CULTURA

Chimica e arte, la più riuscita delle alchimie

“È un incolore liquido,/d'odor molto pungente,/solubile e miscibile/con l'acqua facilmente./Per ottenerlo, i chimici,/in epoche più antiche,/crudeli, distillavano/le povere formiche”. Chi immaginerebbe che la descrizione dell’acido formico possa essere divertente? Eppure Alberto Cavaliere, giornalista e politico di formazione scientifica, scrisse alla fine degli anni Venti un trattato di “Chimica in versi” che è tuttora uno dei più brillanti esempi nella divulgazione di una disciplina spesso ritenuta oscura. Non è un caso: che la chimica si intrecci di continuo, nei secoli, con le più varie forme d’arte è la tesi di Vincenzo Schettino, professore emerito dell’università di Firenze. Il suo Scienza e arte (Firenze University Press, 2014), uno dei cinque volumi finalisti del Premio letterario Galileo presentati a Padova, è una panoramica sulle connessioni, ora note ora insospettabili, tra chimica, poesia, architettura, teatro, pittura, narrativa. Una prova, per l’autore, del più generale compenetrarsi di arte e sapere scientifico, mondi nient’affatto discordi o incompatibili.

Perché un chimico sceglie di scrivere di poesia e architettura?

Normalmente i ruoli sono opposti, perché sono i letterati e i filosofi della scienza che amano indagare sugli intrecci tra arte e discipline scientifiche. Io ho voluto esplorare questo tema dal punto di vista dello scienziato. Del resto sono campi destinati a incontrarsi: gli artisti riconoscono spesso che la loro opera è frutto di ricerca, mentre gli scienziati rivendicano il ruolo dell’immaginazione e dell’intuizione nel loro lavoro.

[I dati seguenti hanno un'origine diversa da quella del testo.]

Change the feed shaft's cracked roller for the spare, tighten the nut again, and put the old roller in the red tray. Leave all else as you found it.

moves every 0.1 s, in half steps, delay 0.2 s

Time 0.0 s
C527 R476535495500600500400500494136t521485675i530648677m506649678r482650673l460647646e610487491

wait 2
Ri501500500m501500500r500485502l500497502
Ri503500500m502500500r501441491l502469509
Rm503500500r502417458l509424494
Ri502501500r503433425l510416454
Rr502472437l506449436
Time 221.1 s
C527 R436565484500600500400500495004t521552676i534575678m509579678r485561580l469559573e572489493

Nel libro lei cita molti scrittori che usano la narrazione per trattare di chimica, come Primo Levi o Raymond Queneau. È, il loro, un antidoto efficace a un linguaggio tecnico poco comprensibile al grande pubblico?

La chimica, di solito, fa paura. È percepita dai non specialisti come ostica e sconosciuta. E quindi è importante saperne parlare usando registri diversi, narrativi o almeno semplificati. Non è una velleità: anche i concetti più complessi possono essere illustrati in modo semplice. Negli Stati Uniti molti corsi di chimica affiancano al docente “tecnico” un letterato, che insegna agli allievi come trasporre quei concetti in un linguaggio piano, o addirittura in poesia. È l’antica tradizione anglosassone, quella della Royal Society. Rendere una scienza piacevole e divertente non è reputato, come a volte accade in differenti contesti culturali, disdicevole. 

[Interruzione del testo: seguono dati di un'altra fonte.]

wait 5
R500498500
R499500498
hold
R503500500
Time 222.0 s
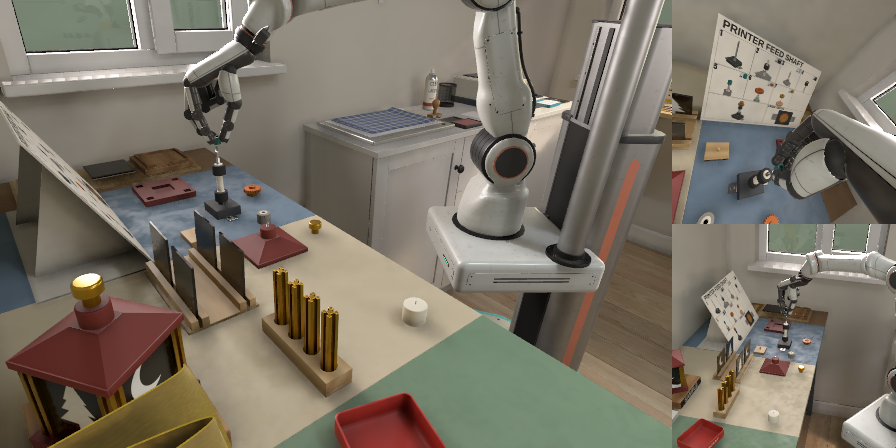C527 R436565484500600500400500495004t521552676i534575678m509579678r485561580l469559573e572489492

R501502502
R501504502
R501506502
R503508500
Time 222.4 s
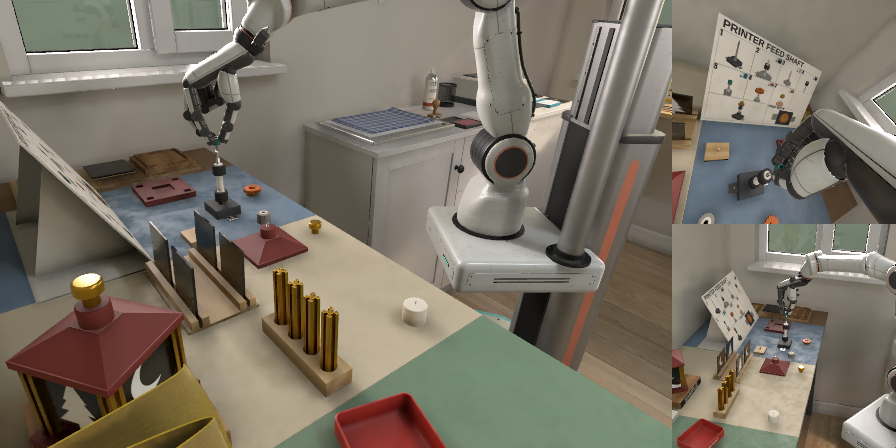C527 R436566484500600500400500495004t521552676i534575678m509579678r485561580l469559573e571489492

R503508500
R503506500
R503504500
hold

Ma è così necessario che la chimica diventi patrimonio di un pubblico di non addetti ai lavori?

Vede, ai nostri giorni stiamo assistendo a un paradosso. L’uomo ha sviluppato la tecnologia per sfuggire all’ignoranza e alla superstizione. Oggi siamo circondati da dispositivi sofisticati, però nessuno ha la minima idea dei loro meccanismi di funzionamento: uso il mio smartphone di continuo, ma ignoro totalmente com’è fatto. Così si ritorna a un rapporto con gli oggetti che ha quasi caratteri magici. La chimica serve anche a questo, a essere coscienti degli strumenti che utilizziamo.

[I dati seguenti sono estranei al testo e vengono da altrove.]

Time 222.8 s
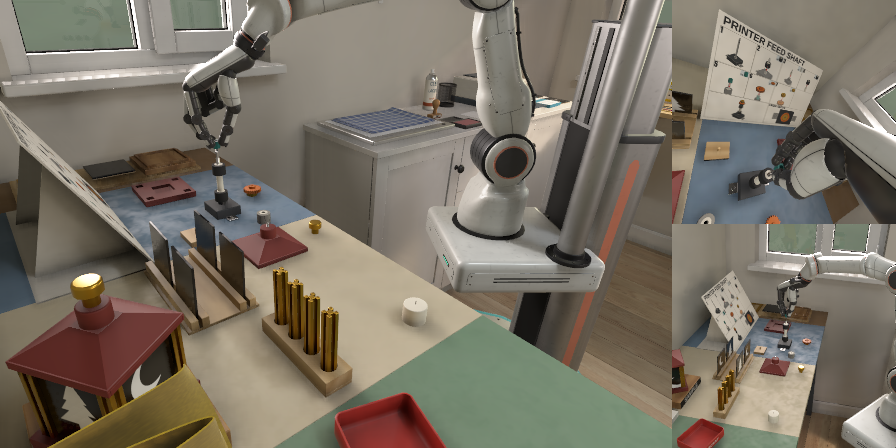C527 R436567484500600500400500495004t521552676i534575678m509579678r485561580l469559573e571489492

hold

Qual è l’immagine che della chimica ha la maggioranza delle persone?

Quella di una disciplina ancora troppo lontana, complicata. L’unico vero salto nella consapevolezza di quanto la chimica sia essenziale per ognuno di noi si è avuto negli anni Cinquanta, con lo sviluppo della coscienza ecologica e delle scienze ambientali e quindi, parallelamente, della necessità di un’etica della chimica. Per il resto, la materia è ancora troppo poco familiare. Sono quindi fondamentali iniziative come quella del 2011, l’anno internazionale della chimica, o tutti gli eventi divulgativi che aprono i laboratori degli atenei ai ragazzi. Direi che tutto sommato, in Italia, l’azione divulgativa che funziona meglio è proprio quella rivolta ai giovanissimi, perché la chimica viene presentata anche in modo spettacolare, stupefacente.

Dopo “Scienza e arte” ha in mente altri progetti divulgativi?

Sto lavorando a un nuovo libro, un’antologia di poesie italiane e straniere che hanno per oggetto la chimica. Spero di riuscire a pubblicarlo la prossima estate.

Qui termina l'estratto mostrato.